As I've mentioned here before, I have traditionally had my students keep a written lab notebook of all the actions they take as they set up and administer their machines. This year, I'd like to have them keep their notebooks online in a blog. That enables me to keep up with what their writing in an aggregator rather than everyone passing bulky written notebooks around.
I've got a few options:
- Have the students use Radio. Pros: its easy Cons: it costs money and they won't necessarily have there own windows box to run it on (the lab machines will be running Linux).
- Have the students install something on their lab machine like Slash or Monoraul Jerk. Pros: they control it and its free. Cons: they won't be sophisticated enough for these installations until a month into the class (although its a great exercise).
- Use the Slashcode Journal system that I already have running on the class site. Pros: its easy. Cons: no possibility for multiple channels or RSS.

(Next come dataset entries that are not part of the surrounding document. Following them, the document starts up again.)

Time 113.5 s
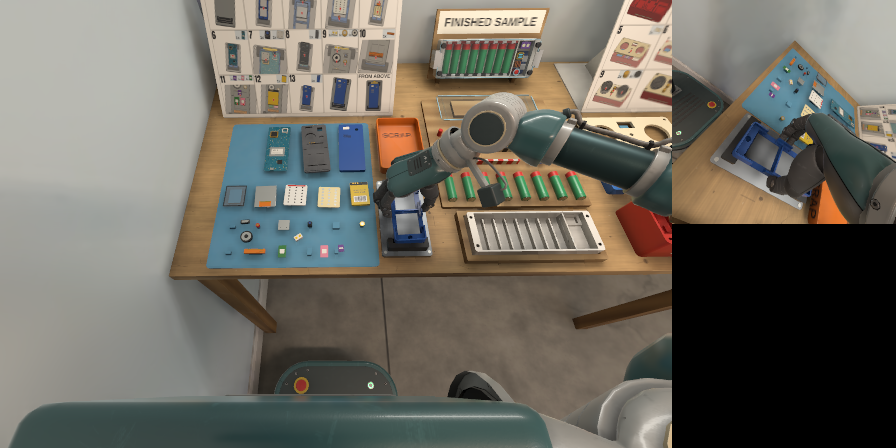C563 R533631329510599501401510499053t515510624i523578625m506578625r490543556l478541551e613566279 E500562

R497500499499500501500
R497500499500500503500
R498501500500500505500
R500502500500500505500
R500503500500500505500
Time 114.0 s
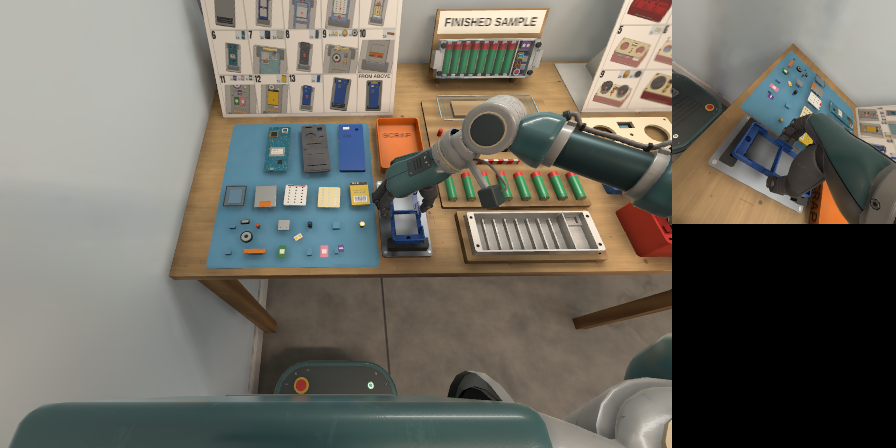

Turns out that the pleasant surprise is that the Slash journal system does do RSS. I was thinking, "OK, I could modify journal.pl to output RSS." There's already a "op=display" parameter. Lo and behold, if you change the "display" to "rss" you get RSS. Pretty cool.
I will need to modify journal.pl a little. It doesn't put the journal writers name in the title, but in the description field which many aggregators doesn't display. Having 40-50 sites show up in my aggregator all labeled "CS462, Enterprise Computing Journals" wouldn't work. [Update: I made the change easily in just a few minutes.]